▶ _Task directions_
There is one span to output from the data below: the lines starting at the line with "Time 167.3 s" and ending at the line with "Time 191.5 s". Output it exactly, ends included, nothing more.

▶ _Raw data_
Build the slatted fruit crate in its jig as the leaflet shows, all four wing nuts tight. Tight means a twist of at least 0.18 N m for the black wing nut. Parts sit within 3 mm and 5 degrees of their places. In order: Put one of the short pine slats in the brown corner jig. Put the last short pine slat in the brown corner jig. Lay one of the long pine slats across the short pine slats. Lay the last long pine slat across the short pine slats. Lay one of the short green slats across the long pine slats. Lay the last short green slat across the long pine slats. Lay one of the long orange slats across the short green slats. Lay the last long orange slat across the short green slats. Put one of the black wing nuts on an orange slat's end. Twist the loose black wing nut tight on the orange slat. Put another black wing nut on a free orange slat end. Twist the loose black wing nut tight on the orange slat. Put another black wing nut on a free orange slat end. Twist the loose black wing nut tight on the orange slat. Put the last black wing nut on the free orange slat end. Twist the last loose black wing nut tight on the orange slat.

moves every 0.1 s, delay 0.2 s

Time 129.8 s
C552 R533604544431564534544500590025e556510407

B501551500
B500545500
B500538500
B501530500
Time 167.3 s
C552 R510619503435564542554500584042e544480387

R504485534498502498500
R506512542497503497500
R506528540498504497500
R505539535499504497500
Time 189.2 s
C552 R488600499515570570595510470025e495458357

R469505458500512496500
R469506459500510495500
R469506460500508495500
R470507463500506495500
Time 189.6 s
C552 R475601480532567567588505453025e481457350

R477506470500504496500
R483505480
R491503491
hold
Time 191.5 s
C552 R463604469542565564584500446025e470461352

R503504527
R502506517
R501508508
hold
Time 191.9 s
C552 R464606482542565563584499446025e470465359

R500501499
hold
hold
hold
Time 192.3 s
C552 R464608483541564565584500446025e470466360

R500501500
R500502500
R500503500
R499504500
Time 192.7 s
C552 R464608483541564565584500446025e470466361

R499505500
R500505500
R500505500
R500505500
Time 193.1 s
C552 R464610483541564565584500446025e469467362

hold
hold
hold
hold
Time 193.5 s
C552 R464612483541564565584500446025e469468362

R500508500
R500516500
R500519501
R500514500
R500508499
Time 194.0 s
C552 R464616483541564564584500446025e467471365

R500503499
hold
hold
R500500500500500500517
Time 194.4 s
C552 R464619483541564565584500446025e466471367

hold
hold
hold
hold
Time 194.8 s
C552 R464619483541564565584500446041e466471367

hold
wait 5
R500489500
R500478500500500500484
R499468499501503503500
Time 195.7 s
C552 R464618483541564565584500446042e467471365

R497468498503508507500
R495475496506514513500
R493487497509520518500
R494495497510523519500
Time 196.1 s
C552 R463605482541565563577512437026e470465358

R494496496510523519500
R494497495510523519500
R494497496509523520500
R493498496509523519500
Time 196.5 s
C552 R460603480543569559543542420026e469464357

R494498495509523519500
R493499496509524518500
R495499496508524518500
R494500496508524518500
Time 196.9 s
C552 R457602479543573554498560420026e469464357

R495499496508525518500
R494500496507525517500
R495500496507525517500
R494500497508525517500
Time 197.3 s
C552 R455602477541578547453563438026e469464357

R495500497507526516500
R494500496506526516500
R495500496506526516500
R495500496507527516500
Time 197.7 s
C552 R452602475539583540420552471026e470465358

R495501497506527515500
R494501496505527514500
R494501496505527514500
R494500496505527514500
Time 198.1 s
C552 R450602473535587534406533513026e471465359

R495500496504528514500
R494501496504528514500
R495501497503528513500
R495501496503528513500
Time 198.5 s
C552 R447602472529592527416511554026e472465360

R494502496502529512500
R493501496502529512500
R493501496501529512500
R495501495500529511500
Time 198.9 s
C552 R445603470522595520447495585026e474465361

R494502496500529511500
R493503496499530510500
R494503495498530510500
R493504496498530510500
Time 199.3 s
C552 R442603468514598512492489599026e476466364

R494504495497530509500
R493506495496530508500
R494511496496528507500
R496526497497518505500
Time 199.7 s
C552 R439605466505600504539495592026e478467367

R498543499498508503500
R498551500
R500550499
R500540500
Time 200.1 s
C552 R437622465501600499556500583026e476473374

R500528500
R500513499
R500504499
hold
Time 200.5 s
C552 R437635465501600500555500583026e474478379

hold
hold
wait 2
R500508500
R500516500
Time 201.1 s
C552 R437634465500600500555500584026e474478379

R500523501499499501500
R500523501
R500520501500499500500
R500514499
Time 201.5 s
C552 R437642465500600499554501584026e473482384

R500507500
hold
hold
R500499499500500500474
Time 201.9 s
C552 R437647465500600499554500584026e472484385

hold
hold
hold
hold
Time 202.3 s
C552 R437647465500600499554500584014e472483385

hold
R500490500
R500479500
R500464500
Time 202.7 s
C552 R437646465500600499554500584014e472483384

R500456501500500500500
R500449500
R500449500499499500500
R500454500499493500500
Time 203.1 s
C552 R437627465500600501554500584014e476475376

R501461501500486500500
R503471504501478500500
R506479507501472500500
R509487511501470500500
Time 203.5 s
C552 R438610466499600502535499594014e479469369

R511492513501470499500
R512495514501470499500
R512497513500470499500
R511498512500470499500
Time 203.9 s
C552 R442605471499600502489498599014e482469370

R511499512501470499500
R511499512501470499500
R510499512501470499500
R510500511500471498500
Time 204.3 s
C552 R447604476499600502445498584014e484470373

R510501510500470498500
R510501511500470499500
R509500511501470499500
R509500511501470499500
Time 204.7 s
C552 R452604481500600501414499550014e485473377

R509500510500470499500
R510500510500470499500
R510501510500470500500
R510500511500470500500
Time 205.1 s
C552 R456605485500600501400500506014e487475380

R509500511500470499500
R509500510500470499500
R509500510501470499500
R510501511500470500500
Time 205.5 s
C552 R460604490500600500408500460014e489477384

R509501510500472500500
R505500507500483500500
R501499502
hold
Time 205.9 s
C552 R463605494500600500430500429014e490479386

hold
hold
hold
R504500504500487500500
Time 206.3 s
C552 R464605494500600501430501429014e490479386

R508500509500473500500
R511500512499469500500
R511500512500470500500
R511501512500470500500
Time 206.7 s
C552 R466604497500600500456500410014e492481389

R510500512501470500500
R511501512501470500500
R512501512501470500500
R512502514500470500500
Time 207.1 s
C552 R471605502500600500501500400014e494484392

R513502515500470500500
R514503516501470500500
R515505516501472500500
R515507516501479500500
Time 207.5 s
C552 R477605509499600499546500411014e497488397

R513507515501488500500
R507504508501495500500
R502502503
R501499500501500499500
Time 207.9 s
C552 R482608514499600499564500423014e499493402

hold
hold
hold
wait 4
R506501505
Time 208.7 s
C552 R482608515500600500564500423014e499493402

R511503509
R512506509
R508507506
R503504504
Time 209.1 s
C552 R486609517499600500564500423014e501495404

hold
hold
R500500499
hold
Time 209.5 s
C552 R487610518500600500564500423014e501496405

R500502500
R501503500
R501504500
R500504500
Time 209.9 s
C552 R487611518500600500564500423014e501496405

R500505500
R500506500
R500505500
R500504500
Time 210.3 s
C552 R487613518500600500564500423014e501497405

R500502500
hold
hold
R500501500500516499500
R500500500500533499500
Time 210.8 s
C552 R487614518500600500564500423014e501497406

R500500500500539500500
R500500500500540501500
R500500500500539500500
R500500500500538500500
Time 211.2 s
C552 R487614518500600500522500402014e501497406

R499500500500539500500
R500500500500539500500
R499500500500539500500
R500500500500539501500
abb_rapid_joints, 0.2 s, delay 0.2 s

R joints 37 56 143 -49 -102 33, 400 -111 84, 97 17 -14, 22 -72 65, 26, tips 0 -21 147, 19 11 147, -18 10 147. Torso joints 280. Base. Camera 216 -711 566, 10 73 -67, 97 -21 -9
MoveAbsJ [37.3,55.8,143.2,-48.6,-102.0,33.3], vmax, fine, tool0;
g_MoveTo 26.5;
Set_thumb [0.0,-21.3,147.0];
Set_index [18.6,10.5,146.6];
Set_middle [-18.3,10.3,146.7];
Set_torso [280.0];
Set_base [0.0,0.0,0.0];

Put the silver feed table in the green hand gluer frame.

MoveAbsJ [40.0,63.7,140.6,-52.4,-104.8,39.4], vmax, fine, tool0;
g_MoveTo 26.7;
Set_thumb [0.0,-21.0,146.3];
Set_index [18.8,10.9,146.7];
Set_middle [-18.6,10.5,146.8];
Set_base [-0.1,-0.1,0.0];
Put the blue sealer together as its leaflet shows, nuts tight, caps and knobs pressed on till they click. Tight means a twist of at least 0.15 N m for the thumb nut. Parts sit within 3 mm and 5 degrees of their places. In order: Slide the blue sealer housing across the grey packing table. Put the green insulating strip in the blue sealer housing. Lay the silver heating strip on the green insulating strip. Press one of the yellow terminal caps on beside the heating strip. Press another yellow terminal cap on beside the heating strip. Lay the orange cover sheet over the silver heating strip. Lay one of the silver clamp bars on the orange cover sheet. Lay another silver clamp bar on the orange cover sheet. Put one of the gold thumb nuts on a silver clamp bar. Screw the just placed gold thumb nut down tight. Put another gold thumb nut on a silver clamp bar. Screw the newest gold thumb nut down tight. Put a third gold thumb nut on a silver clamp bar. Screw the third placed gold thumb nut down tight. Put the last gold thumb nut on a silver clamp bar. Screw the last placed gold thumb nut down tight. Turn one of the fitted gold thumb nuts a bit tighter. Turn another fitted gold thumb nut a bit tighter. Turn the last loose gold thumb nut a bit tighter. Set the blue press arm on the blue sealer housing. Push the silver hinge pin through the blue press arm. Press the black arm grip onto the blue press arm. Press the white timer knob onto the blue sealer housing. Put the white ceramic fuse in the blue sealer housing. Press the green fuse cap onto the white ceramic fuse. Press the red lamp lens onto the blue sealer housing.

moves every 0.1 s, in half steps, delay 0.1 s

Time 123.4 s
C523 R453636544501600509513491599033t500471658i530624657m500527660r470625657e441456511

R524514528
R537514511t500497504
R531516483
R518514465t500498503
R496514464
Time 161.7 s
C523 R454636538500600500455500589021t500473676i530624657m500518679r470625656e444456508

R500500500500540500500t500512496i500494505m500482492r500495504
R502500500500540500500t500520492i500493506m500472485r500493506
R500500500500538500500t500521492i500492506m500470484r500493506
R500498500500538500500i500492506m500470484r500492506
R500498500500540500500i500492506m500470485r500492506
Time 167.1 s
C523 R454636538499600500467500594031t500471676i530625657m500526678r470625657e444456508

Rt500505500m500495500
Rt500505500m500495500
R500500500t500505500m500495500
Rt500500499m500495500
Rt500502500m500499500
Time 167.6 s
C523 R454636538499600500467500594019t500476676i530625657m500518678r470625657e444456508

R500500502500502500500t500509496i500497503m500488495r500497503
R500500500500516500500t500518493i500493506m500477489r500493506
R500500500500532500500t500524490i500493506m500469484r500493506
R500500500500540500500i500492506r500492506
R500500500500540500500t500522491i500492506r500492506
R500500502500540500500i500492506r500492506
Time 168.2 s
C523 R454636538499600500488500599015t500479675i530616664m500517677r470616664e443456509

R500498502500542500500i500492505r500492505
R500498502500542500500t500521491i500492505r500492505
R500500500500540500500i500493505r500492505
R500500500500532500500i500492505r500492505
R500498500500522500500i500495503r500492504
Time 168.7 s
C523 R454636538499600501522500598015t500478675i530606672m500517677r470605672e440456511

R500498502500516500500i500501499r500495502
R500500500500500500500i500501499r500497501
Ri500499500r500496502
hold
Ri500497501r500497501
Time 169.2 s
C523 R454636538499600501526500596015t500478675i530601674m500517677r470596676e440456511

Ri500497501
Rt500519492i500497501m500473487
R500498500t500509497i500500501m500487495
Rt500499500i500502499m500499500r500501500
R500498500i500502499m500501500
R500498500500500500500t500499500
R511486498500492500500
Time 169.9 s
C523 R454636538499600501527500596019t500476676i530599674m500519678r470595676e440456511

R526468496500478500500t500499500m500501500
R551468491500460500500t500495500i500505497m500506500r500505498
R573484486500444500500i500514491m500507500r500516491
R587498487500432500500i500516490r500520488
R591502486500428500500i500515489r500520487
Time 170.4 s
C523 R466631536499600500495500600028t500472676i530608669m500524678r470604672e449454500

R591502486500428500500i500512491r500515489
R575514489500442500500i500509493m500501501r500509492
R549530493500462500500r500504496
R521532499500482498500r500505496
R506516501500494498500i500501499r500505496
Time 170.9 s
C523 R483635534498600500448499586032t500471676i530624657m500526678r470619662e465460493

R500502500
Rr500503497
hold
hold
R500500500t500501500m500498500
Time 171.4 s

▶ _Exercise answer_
Time 167.3 s
C552 R510619503435564542554500584042e544480387

R504485534498502498500
R506512542497503497500
R506528540498504497500
R505539535499504497500
Time 189.2 s
C552 R488600499515570570595510470025e495458357

R469505458500512496500
R469506459500510495500
R469506460500508495500
R470507463500506495500
Time 189.6 s
C552 R475601480532567567588505453025e481457350

R477506470500504496500
R483505480
R491503491
hold
Time 191.5 s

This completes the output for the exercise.